On one of the largest domaines with over 100 acres of vines in Chablis, Vocorets have made wines for 3 generations still matured in large oak foudres. Michel is now responsible for managing the vineyards while brother Claude is in charge of the wine making.
Controlled alcoholic and malolactic fermentation in stainless steel yields well-balanced structure and clean filtered chalkiness on the mouthfeel stabilizing on the palate with sharp lemon zest and stone fruit notes. Piercing thirst quenching attributes of tart green apple and fresh greens reluctantly yield to fruitier complexities with hints of ripe peach, cherry, and pear along with a crisp melange of spices defined by whatever dish it’s paired with.
Vignoble Dampt Freres represents a collaborative approach to wine making with the domaine encompassing 150 parcels in the 3 valleys of Yonne, Serein, and Armancon.
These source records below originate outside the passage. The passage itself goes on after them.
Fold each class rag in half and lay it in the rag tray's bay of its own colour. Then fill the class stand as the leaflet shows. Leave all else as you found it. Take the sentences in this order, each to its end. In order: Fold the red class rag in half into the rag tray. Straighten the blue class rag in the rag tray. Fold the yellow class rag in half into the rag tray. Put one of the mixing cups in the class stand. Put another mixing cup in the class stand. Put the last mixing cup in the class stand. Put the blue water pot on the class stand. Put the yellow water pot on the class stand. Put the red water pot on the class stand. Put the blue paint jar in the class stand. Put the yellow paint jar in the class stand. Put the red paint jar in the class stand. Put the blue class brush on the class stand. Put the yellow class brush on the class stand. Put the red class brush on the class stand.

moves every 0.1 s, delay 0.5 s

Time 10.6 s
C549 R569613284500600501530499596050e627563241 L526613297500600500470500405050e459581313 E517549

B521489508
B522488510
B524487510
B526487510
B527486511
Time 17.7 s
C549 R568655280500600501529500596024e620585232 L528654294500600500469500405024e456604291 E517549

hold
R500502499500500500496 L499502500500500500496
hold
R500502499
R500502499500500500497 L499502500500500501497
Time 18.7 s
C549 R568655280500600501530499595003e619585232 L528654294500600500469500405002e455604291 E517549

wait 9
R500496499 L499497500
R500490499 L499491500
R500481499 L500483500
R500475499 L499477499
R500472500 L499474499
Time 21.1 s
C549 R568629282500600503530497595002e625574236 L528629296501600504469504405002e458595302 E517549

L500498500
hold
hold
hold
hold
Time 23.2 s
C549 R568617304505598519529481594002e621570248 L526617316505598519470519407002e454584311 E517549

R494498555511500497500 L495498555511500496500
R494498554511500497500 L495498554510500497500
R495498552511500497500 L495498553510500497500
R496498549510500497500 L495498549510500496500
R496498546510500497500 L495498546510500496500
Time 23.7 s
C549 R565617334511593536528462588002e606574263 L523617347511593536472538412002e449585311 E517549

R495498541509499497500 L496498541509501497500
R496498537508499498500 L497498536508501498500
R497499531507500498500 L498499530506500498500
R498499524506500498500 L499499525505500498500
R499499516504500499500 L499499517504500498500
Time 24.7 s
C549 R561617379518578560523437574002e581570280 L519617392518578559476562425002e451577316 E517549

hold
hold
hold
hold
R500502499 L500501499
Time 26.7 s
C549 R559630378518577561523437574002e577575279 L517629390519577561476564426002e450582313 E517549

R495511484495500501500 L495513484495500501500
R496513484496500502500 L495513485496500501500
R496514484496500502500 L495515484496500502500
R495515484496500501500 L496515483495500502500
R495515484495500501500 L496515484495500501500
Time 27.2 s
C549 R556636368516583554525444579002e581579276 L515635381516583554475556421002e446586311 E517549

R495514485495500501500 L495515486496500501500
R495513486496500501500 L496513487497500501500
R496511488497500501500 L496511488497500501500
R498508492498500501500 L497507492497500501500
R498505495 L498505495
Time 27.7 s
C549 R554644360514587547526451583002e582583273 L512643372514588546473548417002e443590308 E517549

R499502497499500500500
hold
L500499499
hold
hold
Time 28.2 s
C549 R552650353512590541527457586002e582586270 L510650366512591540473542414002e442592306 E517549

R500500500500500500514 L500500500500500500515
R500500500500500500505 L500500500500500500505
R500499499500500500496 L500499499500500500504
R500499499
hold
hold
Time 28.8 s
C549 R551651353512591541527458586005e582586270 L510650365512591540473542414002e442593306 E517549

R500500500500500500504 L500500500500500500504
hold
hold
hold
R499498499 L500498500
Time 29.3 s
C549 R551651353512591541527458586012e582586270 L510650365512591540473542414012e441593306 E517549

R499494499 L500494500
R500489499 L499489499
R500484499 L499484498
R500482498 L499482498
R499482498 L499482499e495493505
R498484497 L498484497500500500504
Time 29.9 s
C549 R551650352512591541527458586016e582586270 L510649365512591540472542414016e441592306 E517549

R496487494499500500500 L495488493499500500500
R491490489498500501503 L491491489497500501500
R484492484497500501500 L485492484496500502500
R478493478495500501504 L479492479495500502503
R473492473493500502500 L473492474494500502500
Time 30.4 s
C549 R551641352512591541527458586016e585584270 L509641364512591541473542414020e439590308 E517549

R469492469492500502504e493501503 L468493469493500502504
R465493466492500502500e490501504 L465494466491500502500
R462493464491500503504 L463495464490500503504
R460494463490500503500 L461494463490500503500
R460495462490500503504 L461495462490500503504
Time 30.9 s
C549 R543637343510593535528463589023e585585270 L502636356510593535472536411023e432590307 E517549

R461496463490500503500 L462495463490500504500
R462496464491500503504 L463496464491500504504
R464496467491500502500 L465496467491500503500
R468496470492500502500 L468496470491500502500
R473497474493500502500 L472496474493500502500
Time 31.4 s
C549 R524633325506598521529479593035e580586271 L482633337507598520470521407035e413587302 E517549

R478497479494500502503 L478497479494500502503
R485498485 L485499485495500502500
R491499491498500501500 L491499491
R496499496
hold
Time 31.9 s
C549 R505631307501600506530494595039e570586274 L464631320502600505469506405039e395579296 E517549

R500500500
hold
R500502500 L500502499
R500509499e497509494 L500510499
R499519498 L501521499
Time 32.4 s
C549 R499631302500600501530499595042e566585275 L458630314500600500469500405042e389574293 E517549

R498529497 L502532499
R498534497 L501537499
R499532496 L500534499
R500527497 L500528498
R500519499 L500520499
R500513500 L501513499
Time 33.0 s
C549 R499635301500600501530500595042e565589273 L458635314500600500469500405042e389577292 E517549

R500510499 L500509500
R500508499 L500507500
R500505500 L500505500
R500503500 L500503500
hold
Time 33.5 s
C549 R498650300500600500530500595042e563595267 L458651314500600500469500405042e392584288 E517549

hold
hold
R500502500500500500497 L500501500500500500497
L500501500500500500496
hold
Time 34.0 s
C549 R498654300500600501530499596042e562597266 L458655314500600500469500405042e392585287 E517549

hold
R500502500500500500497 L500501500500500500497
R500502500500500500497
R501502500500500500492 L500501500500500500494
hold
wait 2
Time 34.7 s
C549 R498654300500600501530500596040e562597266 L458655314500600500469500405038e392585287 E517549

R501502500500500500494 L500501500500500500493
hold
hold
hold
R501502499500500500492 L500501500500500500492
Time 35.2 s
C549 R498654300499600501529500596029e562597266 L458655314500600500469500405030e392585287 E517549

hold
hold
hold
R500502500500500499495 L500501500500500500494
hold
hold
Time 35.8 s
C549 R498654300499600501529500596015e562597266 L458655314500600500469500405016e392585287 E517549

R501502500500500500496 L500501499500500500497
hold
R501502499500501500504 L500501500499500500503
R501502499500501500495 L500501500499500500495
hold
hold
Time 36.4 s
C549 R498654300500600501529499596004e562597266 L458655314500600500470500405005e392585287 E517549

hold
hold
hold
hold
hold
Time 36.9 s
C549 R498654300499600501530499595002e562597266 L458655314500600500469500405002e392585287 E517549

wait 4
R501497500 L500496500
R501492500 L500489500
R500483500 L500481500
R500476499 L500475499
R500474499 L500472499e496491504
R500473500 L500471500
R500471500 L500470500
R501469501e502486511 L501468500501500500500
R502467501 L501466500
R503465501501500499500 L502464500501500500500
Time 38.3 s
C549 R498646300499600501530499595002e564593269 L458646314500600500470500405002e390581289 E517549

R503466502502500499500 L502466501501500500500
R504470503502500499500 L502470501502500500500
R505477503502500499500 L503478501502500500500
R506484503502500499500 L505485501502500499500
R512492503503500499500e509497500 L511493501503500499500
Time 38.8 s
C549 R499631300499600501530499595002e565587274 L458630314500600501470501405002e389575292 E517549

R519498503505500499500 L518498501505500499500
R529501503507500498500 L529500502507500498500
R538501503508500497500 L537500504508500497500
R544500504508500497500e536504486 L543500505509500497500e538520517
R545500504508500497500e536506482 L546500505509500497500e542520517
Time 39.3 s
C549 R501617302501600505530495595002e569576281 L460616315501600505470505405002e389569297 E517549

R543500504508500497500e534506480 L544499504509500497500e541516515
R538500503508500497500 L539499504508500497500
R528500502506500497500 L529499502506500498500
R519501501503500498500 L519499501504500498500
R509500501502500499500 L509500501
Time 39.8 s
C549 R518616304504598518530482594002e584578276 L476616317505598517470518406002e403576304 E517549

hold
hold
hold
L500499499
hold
Vintners here have a long heritage of taking a holistic approach to grape growing embracing environmentally-friendly viticulture in a big way. Cultivating a healthy relationship between vine, soil, climate, and environment means plants become naturally resistant to pests and diseases while grapes ripen at a more even pace. Instead of weed killers, pesticides, or anti-botrytis, natural treatments like nettle and valerian root are used as natural pest deterrents.
This genuine approach in the vineyards sets the stage for an exceptional tasting experience. You get a crystalline hue in the glass with a hefty mouth feel uncharacteristic for a white. Yeast pokes through solid lemon with hints of pear and floral notes. Clean and crisp high minerality is tempered with luscious fruit sugars providing a yin and yang duality of sharp freshness with rich fruit nectars enriched by aging. Cuts through and complements fatty grilled lamb and other meats with aplomb.